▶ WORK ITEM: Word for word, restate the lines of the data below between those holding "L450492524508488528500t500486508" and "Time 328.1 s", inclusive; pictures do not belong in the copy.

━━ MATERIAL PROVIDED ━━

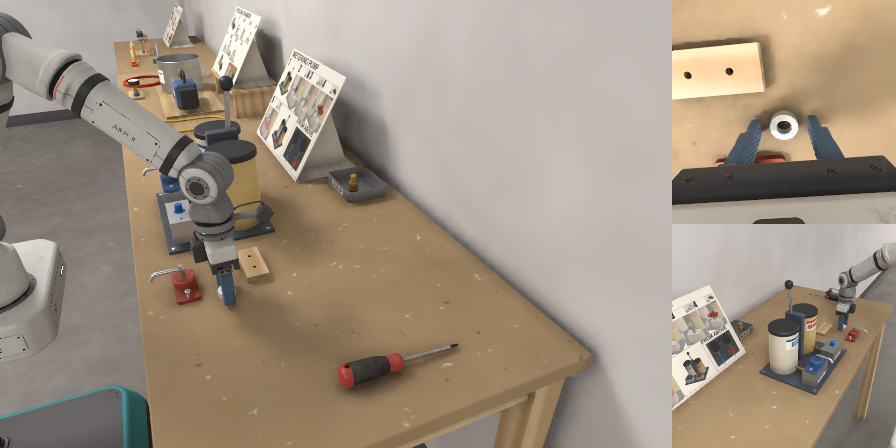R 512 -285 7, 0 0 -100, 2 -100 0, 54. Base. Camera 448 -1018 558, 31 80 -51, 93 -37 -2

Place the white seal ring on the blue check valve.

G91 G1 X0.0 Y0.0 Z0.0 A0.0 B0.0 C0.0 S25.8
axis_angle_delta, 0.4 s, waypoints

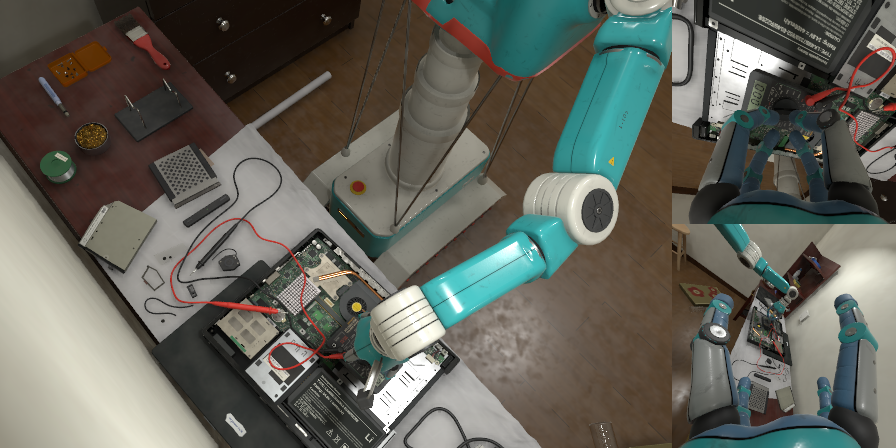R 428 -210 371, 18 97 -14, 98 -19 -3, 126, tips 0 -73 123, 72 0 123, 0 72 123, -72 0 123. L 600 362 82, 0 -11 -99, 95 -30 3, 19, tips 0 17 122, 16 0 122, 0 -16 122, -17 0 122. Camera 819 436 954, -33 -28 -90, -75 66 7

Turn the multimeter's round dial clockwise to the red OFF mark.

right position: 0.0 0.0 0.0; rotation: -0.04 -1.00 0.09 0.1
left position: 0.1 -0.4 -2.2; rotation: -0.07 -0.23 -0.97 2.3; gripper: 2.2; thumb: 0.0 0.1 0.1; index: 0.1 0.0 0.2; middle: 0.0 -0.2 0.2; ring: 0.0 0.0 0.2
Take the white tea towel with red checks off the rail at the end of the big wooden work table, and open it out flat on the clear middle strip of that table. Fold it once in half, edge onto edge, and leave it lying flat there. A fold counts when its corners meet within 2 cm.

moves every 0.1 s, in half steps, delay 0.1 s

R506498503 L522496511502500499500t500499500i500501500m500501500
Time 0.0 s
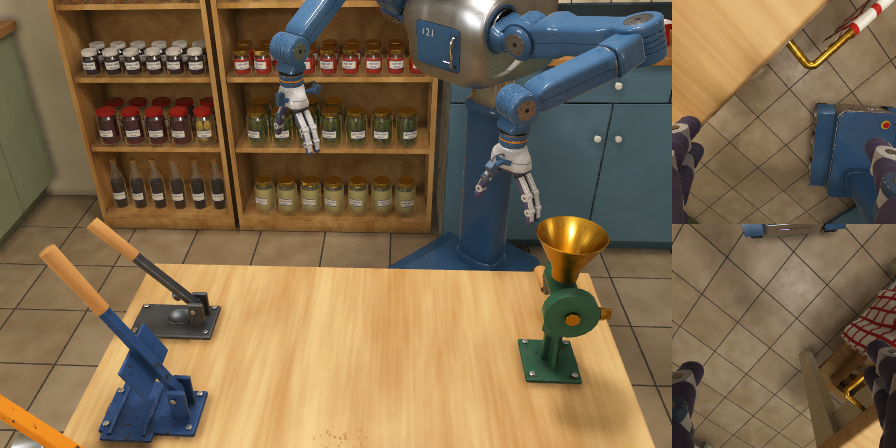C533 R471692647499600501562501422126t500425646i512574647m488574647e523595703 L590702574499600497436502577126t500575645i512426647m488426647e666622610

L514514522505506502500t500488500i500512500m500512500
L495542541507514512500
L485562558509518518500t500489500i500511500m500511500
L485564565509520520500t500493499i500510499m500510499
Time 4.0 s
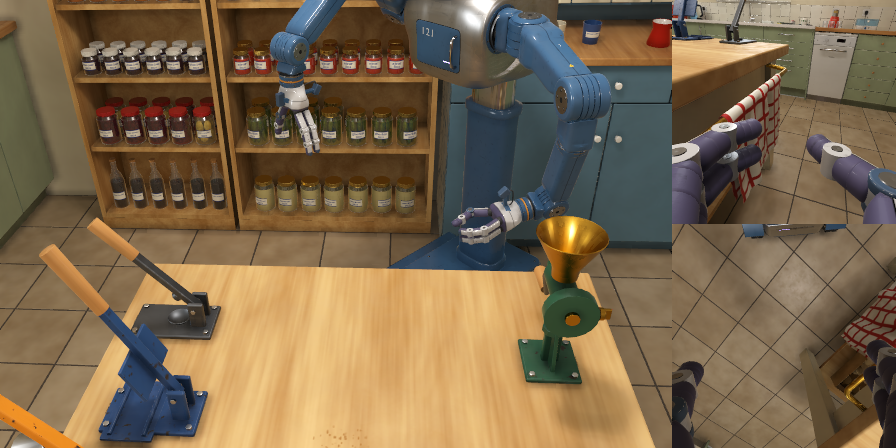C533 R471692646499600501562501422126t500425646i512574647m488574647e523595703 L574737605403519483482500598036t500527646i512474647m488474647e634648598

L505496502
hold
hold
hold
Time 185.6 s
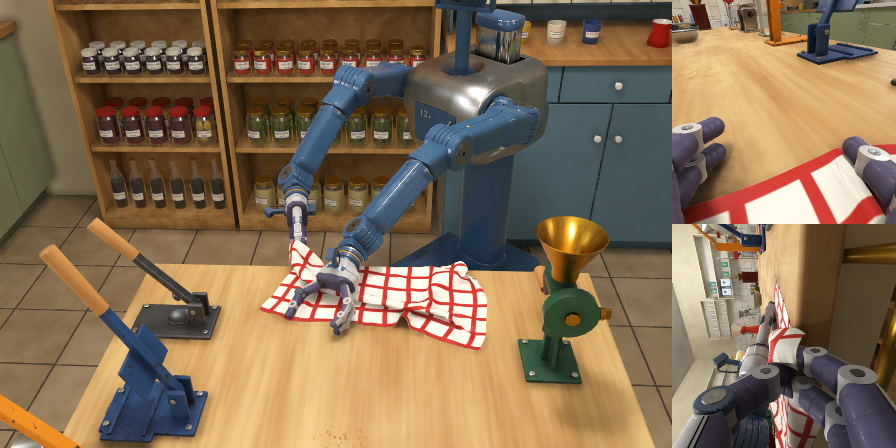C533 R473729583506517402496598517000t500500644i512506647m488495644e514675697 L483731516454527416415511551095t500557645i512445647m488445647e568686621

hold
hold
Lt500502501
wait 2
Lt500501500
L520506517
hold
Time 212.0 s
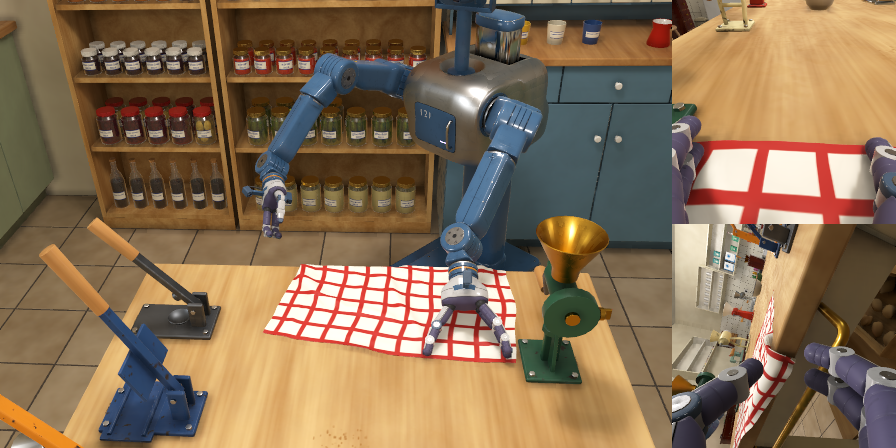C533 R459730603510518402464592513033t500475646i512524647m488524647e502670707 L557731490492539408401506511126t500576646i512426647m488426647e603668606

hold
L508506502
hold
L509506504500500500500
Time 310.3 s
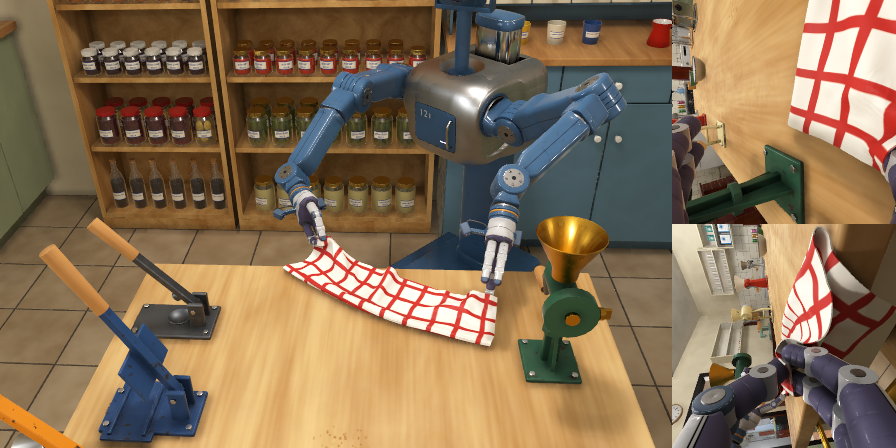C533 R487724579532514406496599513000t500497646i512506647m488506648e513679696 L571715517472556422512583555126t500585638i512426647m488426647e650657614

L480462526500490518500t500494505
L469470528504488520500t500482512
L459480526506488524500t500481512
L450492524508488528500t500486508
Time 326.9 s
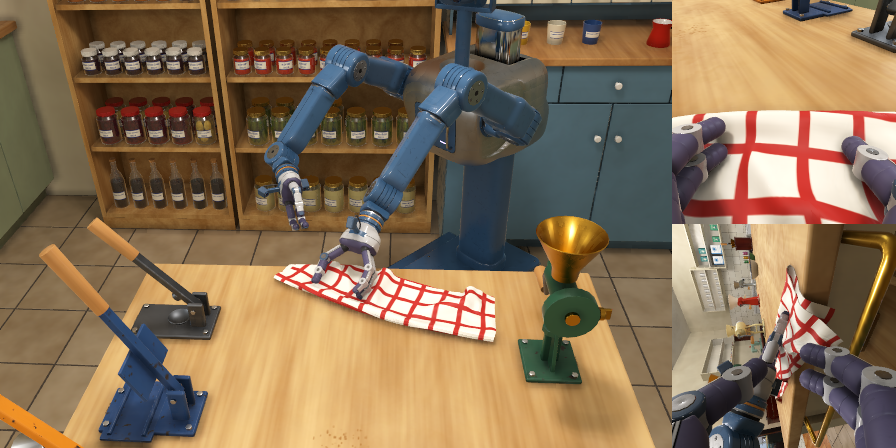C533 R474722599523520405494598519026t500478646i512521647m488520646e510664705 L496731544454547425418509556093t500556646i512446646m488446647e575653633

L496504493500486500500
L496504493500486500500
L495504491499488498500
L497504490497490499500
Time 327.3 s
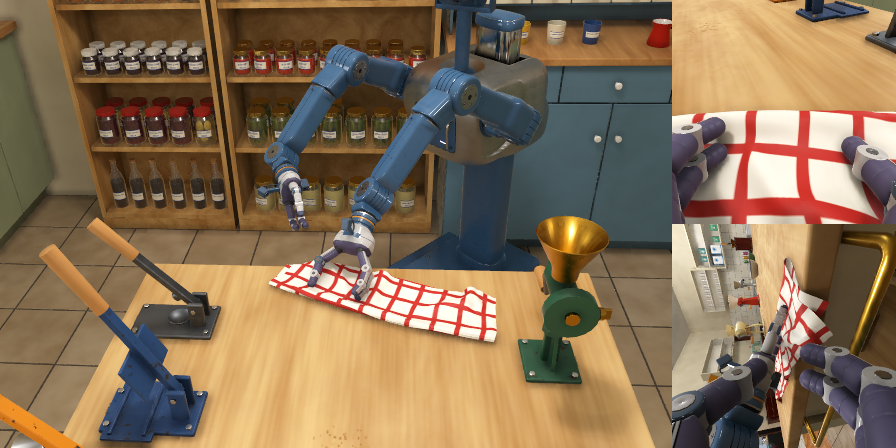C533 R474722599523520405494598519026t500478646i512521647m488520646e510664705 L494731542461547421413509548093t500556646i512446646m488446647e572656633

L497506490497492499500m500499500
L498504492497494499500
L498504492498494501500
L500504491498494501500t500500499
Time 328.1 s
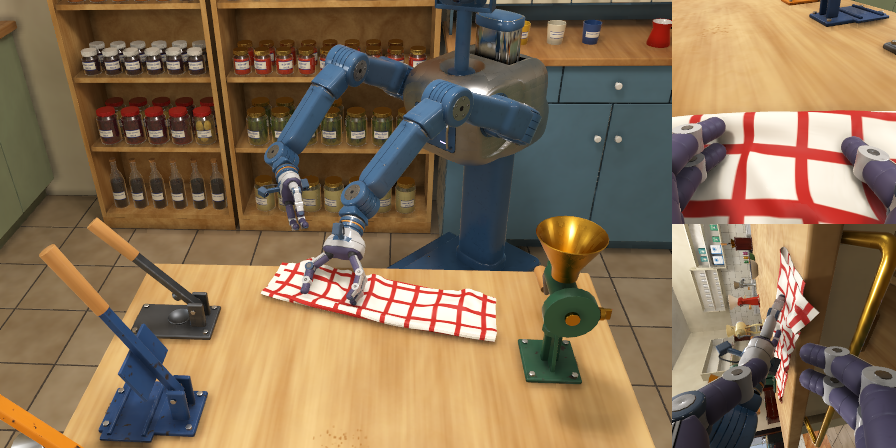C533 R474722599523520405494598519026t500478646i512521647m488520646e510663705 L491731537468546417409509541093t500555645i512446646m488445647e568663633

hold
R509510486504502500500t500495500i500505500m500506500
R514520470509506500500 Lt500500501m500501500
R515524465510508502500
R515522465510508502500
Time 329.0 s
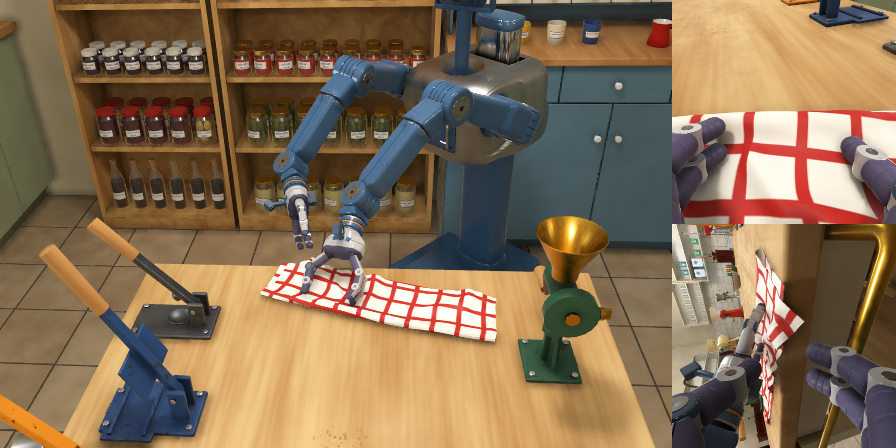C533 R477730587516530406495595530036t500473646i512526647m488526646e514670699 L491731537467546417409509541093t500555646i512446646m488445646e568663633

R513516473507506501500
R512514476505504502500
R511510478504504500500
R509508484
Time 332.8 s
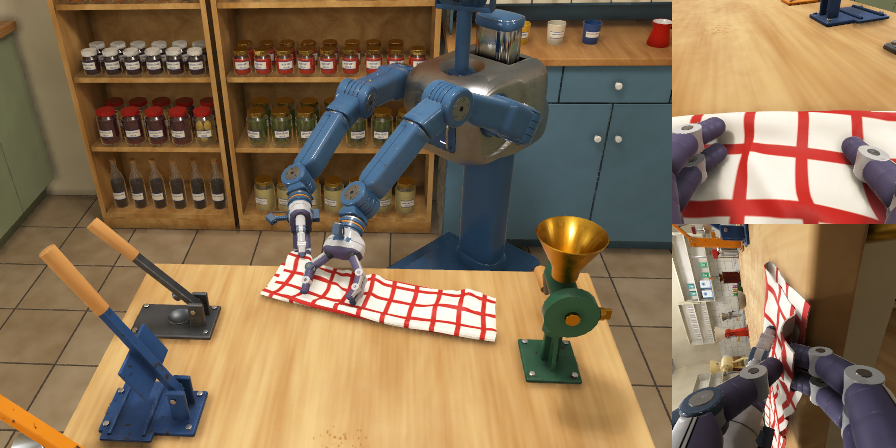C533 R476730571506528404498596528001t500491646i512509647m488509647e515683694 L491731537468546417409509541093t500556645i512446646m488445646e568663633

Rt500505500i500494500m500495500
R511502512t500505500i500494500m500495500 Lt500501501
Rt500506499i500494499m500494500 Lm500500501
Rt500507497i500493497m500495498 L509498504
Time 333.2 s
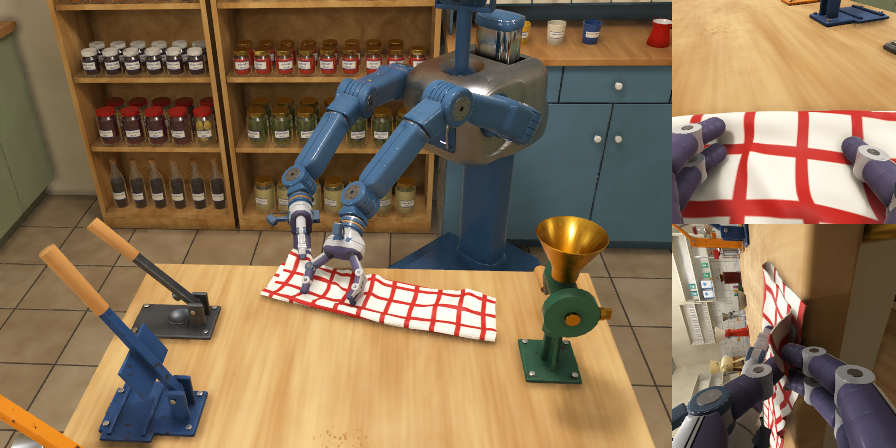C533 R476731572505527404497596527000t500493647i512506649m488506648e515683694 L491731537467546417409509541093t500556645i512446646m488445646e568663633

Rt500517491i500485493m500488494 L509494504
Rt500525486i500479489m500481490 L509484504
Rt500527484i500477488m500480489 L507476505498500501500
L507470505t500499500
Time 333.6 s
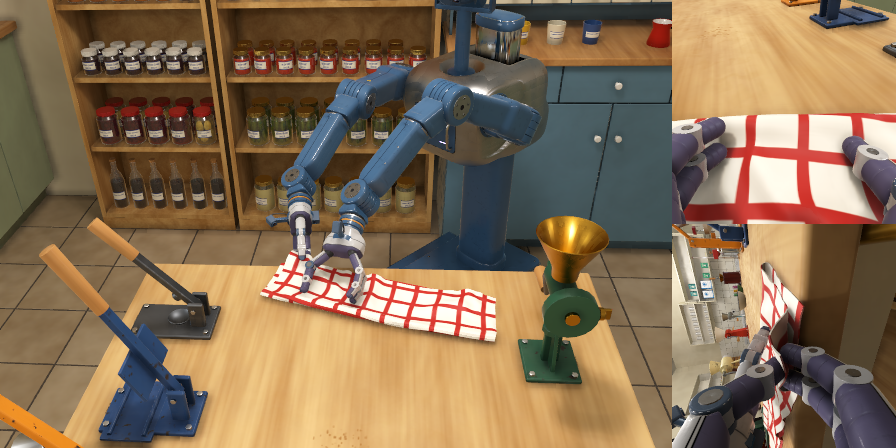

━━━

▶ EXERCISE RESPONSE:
L450492524508488528500t500486508
Time 326.9 s
C533 R474722599523520405494598519026t500478646i512521647m488520646e510664705 L496731544454547425418509556093t500556646i512446646m488446647e575653633

L496504493500486500500
L496504493500486500500
L495504491499488498500
L497504490497490499500
Time 327.3 s
C533 R474722599523520405494598519026t500478646i512521647m488520646e510664705 L494731542461547421413509548093t500556646i512446646m488446647e572656633

L497506490497492499500m500499500
L498504492497494499500
L498504492498494501500
L500504491498494501500t500500499
Time 328.1 s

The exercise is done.